Study: DDR4, considered “invulnerable”, is vulnerable to Rowhammer vulnerability

American researchers from the company Third I / O at the Semicon China conference held in China presented a report in which they told that DDR4 chips are also vulnerable to Rowhammer vulnerabilities. It was previously believed that this type of memory is not affected by this vulnerability, which was discovered in the spring of 2015 by information security specialists from Google.

What is the problem

In a description of the exploitation of the Rowhammer vulnerability published in March 2015, researchers from the Project Zero Google team said that the problem lies in changing the values ​​of individual data bits (bit flipping) stored in DIMM modules of DDR3 chips.
')
DDR memory is an array of block-separated rows and columns. These are accessed by various applications and operating systems. Each large area of ​​memory has its own sandbox, which can be accessed only by a specific process or application.

If you run the software, which will turn hundreds and thousands of times in a split second to specific lines in such areas (“knocking” them like a hammer, hence the name hammering), then, as a result of certain physical phenomena, this may affect the next memory segment. This can lead to a change in the values ​​of bits in it from zero to one and vice versa.

Having the opportunity to influence the content of even blocked areas of memory, attackers can carry out attacks that lead to elevation of privileges up to administrative ones. Accordingly, it is possible to launch malicious code or intercept actions of users or programs.

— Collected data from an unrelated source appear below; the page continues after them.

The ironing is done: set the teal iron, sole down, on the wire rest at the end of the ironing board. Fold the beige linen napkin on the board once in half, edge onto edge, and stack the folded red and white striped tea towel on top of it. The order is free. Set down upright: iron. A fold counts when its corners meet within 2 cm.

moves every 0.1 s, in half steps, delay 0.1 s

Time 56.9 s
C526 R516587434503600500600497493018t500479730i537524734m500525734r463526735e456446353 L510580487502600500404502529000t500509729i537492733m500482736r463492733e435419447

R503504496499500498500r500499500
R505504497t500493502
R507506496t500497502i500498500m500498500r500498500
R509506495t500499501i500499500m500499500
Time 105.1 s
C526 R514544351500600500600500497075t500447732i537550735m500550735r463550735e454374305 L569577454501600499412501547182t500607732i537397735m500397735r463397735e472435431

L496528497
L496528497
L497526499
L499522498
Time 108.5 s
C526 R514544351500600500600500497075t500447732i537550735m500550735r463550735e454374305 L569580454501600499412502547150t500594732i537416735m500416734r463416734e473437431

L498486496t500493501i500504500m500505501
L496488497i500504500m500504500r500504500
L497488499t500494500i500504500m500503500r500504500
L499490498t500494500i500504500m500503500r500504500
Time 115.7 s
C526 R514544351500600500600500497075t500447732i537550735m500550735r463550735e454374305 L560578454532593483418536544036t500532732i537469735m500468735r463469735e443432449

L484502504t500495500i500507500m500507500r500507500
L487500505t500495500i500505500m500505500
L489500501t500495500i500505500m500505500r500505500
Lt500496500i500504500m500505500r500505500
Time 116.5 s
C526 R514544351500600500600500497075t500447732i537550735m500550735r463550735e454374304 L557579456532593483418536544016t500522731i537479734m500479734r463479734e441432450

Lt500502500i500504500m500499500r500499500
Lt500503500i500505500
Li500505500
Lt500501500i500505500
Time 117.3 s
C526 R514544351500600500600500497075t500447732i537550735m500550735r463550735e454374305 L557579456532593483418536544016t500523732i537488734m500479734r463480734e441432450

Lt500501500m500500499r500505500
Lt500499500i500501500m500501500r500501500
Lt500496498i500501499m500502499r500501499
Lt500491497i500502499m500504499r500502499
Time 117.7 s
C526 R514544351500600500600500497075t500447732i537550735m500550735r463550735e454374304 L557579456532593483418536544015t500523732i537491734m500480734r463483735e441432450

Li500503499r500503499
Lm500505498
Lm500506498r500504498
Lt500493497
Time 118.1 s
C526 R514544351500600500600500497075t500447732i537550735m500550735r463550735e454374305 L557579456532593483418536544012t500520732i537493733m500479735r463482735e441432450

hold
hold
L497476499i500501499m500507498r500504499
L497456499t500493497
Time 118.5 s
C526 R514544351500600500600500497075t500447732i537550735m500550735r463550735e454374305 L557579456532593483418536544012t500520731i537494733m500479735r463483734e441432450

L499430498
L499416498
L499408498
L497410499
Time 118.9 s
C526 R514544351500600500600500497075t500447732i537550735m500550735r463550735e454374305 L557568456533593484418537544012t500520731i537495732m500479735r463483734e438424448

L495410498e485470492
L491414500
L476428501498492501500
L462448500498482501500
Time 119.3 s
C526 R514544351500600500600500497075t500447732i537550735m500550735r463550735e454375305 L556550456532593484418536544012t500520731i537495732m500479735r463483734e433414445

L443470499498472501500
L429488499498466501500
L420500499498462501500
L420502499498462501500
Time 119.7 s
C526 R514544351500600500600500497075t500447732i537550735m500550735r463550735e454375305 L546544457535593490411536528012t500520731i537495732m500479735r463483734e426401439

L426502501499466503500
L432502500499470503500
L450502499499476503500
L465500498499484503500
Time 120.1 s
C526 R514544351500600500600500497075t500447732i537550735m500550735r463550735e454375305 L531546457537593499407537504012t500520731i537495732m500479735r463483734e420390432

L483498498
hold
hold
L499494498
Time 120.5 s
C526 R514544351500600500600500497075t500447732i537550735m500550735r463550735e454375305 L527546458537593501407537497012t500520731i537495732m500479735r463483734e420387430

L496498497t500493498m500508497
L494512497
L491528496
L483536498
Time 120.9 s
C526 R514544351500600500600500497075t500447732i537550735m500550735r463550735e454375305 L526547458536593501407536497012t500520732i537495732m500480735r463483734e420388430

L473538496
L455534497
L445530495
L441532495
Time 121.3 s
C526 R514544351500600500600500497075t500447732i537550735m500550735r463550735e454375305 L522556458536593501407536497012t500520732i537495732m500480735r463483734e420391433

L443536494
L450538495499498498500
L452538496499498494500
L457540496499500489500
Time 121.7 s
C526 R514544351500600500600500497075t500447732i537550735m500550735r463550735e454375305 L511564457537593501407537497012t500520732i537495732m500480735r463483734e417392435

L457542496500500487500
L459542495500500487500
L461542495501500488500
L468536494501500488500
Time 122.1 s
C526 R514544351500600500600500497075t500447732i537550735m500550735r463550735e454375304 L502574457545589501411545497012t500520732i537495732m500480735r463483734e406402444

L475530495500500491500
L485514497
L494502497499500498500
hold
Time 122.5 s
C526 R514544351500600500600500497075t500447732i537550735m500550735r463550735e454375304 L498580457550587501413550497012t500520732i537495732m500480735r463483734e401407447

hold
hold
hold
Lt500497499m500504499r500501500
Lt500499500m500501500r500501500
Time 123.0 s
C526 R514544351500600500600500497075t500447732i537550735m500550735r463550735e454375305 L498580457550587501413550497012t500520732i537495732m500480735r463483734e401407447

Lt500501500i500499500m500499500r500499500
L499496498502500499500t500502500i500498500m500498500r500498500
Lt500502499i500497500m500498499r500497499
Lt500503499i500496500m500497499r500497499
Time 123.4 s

Subsequently, other researchers have discovered a way to exploit the Rowhammer vulnerability using JavaScript code that uses a large number of sites to deliver content to users. Despite the limitations of this exploit - it only worked on a Lenovo x230 Ivy Bridge laptop with standard settings and a Haswell chip, the fact of a software attack using the physical shortcomings of vulnerable DIMMs is remarkable.

The problem is more serious

Many DDR4 chip makers, such as Micron and Samsung, have stated that their products are not vulnerable due to the use of TRR (Targeted Row Refresh) technology.

Researchers from Third I / O decided to test the validity of these statements and tested 12 varieties of DDR4 chips — and quite quickly in 8 cases they managed to change the values ​​of the bits. Among the vulnerable chips were Micron and Geil products, and G.Skill products managed to withstand tests.

During testing, a tool called Memesis created in Third I / O was used, with the help of which researchers, including, started a large number of processes working with one section of memory. Unlike the previous experiments with the repetition of the Rowhammer attack, this time the researchers "knocked" not only the memory areas, the cells in which contained only zeros or ones. They managed to develop a so-called “data killer pattern”, which in some cases allowed to increase the frequency of changes in bit values ​​by 50% compared with other patterns.

In hexadecimal form, it looks like this:

492492492492492492492492492492492492492492492492 

In binary like this:

 0100100100100100100100100100100100100100100100100100100100100100 1001001001001001001001001001001001001001001001001001001001001001 0010010010010010010010010010010010010010010010010010010010010010 

The tests were also successful in the case of DDR3 chips with protection from Rowhammer called ECC (error-correction code).

Despite the small sample of chips, the researchers are convinced that they were able to prove the reproducibility of the Rowhammer attack for DDR4 memory, which was previously considered impossible.

Not so bad

Despite the threats identified by various researchers over the past year since the discovery of Rowhammer, conducting such an attack is not an easy task. Third I / O technical director and co-founder Mark Lanteigne told Ars Technica that at the moment there is no “actual threat of exploitation”, but in general, the existing picture is not as cloudless as the press releases of chip manufacturers draw.

Researchers say that the purpose of their work is to demonstrate the fact that the risk of attacks using bit flipping is real. So, manufacturers of DDR3 and DDR4 chips should pay more attention to the safety of their products.